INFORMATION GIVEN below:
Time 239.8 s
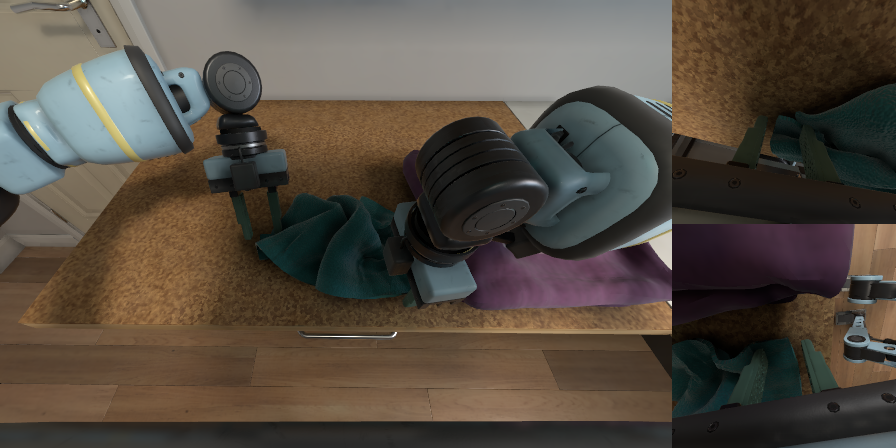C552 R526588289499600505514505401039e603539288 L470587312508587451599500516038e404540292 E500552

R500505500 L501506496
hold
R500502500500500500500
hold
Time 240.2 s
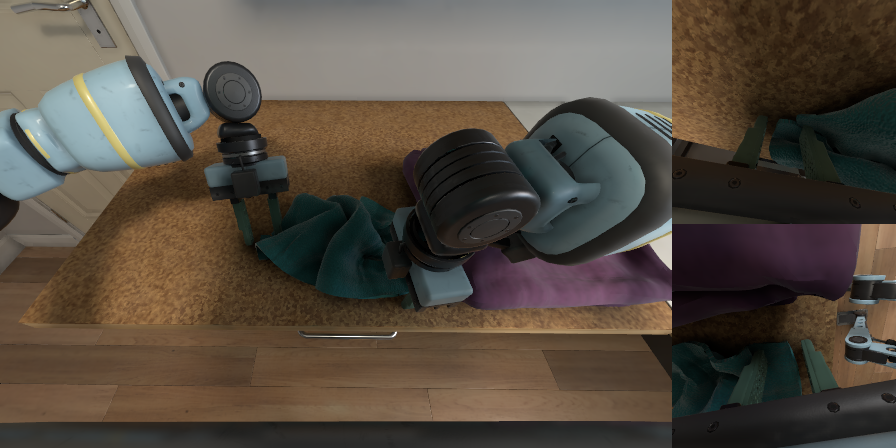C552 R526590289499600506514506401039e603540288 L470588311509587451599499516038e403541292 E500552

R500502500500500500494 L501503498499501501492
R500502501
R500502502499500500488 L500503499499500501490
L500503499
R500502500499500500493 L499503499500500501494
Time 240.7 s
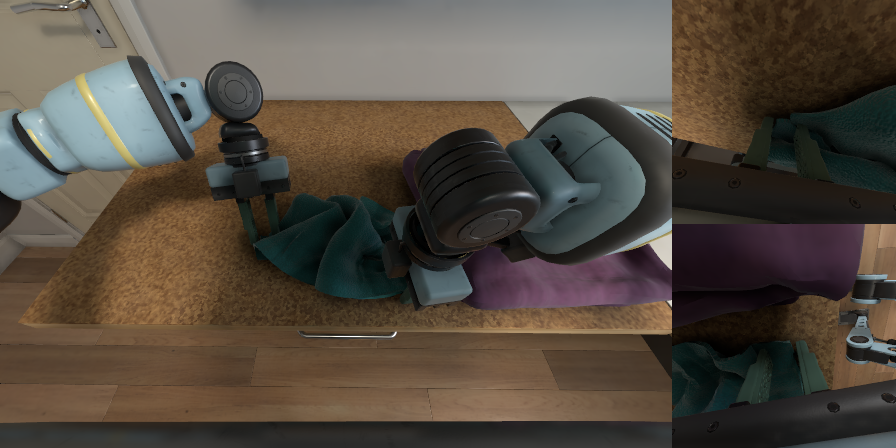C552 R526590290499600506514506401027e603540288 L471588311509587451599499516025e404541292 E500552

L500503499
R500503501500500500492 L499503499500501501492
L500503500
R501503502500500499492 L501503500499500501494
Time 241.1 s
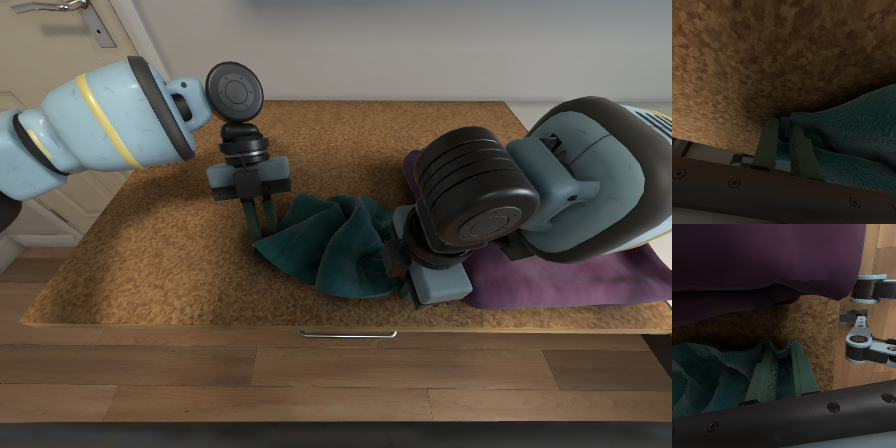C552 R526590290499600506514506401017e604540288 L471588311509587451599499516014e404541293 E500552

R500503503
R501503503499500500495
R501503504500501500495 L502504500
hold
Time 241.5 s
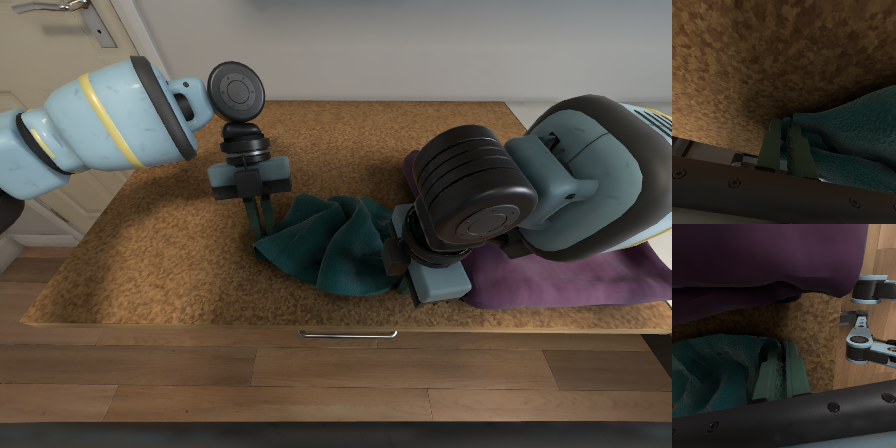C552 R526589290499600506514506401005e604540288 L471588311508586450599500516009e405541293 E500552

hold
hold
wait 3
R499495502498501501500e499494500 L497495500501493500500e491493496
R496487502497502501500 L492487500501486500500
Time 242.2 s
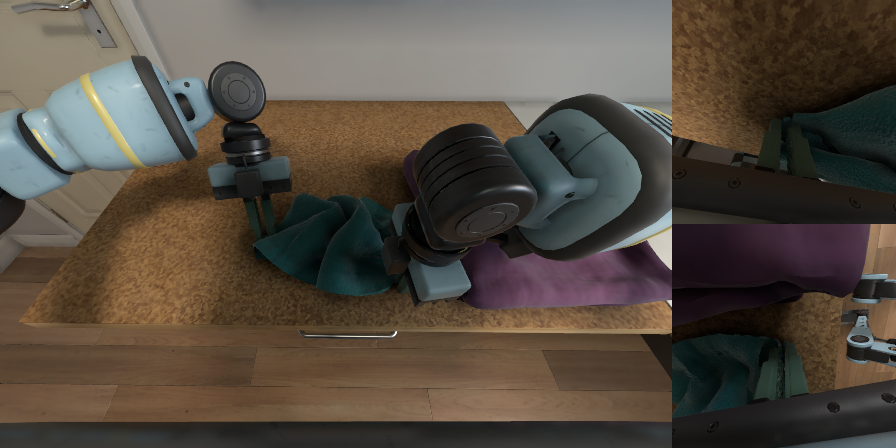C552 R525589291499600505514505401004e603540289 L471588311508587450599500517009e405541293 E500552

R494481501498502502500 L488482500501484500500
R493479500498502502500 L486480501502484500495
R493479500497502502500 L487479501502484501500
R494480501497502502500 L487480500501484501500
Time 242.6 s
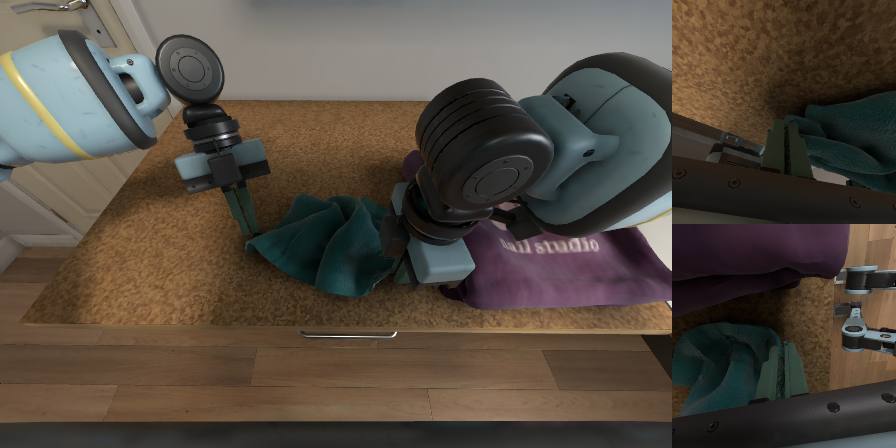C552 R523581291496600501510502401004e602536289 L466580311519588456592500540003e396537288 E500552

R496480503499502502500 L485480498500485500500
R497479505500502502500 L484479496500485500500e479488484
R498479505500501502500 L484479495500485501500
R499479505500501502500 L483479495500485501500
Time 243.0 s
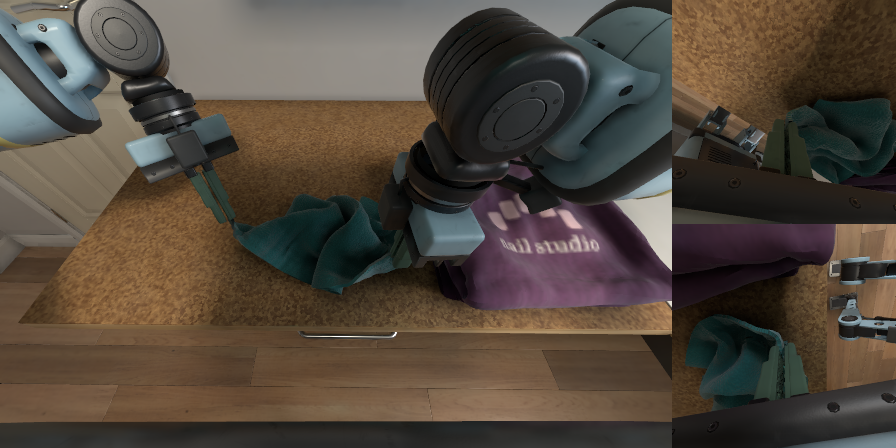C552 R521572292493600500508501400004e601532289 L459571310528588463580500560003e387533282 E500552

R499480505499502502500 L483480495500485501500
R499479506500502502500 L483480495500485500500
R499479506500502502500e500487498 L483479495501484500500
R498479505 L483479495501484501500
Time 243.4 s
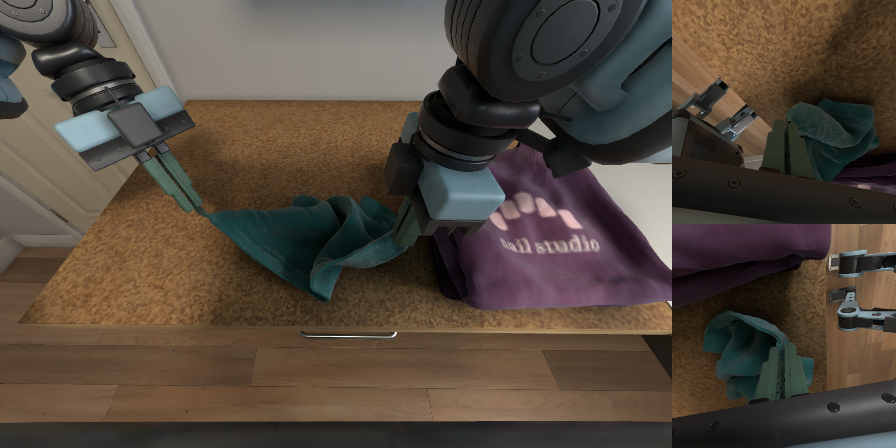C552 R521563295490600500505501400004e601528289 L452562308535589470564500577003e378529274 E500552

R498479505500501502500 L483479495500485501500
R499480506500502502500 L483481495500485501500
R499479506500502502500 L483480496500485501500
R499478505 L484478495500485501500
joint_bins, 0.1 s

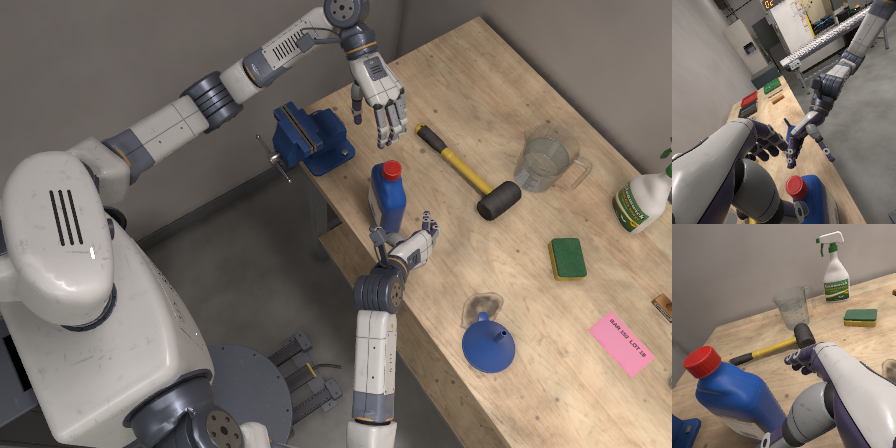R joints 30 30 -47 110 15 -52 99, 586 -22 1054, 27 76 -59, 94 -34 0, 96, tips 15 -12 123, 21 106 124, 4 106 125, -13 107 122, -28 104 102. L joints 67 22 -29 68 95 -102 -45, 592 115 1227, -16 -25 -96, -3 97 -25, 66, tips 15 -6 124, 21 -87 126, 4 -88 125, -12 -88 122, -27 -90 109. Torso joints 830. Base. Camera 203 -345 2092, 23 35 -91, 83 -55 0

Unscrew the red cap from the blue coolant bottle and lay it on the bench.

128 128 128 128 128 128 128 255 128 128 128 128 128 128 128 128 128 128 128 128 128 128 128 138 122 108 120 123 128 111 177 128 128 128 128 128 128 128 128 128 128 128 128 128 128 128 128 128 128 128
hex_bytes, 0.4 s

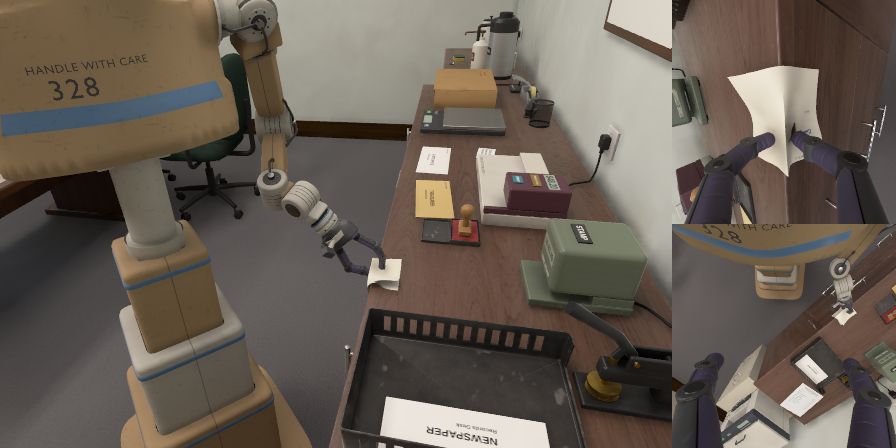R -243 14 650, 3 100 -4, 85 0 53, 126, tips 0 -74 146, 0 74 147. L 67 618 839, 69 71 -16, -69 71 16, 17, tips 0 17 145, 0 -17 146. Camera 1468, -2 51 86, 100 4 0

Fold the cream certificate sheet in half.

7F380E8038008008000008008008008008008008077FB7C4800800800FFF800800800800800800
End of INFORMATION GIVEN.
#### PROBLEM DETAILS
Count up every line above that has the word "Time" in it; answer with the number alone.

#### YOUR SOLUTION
9